I turned around and saw all the heaps of people shedding their tears over a stuck up, insolent bitch that thought the world was going to evolve around one person alone, and without it, suicide was the only go-to answer for everything or anything. And now I remembered the days, when suicide wasn't actually my thing, but I was really that selfish and all things came tumbling down. I mean really, what a bitch. 

"No, please don't cry. I am not worth any of your tears."

I stumbled and knelt over my little brother. He was crying to, and it was just too excruciating to know that I wouldn't see him grow. I wouldn't be there to give him all the advices he'll need just like a big sister would actually do. I wouldn't be there to hold him when he cries about a nightmare and let me tuck him to sleep. I wouldn't be there to teach him how to love a girl truly and completely. I do suck. I really really do. 
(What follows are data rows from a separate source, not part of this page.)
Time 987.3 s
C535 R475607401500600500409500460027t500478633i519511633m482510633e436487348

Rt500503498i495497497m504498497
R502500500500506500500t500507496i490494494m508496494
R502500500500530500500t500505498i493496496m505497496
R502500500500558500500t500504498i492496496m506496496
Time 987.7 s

And there was my dad wearing white too, because they knew me that well like the back of their hands. He was my hero and I was his princess. 
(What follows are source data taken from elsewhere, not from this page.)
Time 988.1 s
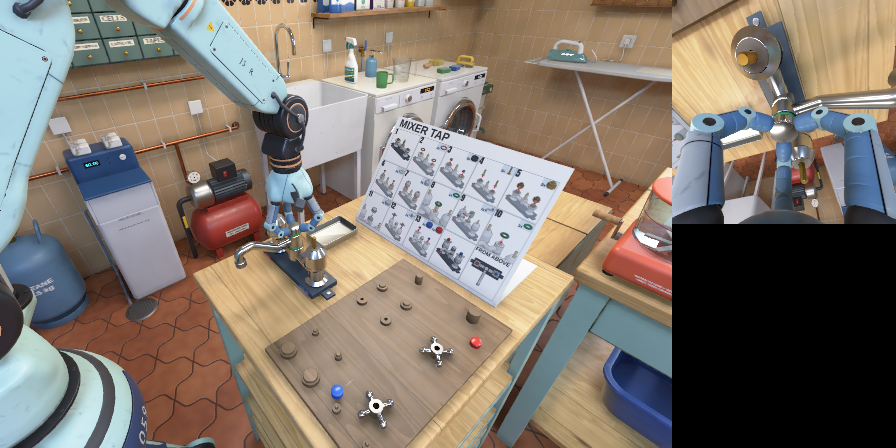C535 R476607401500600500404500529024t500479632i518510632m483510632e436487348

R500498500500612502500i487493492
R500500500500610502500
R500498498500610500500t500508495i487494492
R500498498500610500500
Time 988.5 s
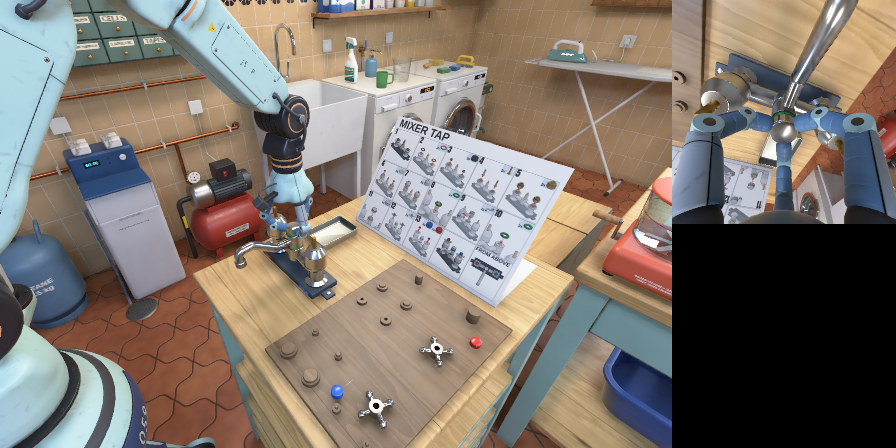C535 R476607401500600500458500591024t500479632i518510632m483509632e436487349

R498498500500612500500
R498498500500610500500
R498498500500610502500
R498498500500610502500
 But then, that princess was silly enough to not let her hero save her. 

I took one last look at each one of them and memorized their faces, not minding whether my chest constricted in such vehement pain because then, I guess I deserved all that kind of pain. 

But still, one burning question was newly formed on my insides. 

'Why is someone letting me see this?'

To let me feel pain for the rest of eternity? To punish me? To make me feel useless? To let me see that I had wasted such a great life? 

No, stop. Please stop listening to your bitchy side." My inner side contradicted. So I let myself indulge in something positive and found myself greatly content of the answer I got. 

Maybe someone up there is letting me see this to make me thing that there is actually more to life. He's not making me regret, He wants me to rethink. He's not punishing me, He wants me to understand the concept of life which I never did while I lived and to give me something remarkable before I finally let go of life. 

I closed my eyes and felt myself disappearing, hoping for it to be the last. And then I thought, maybe calling me a figment doesn't sound right, because somehow, I lived and left a mark. 

"I am not a figment. No, not an inch." My lips incoherently gave a small sad smile and said, "I was done."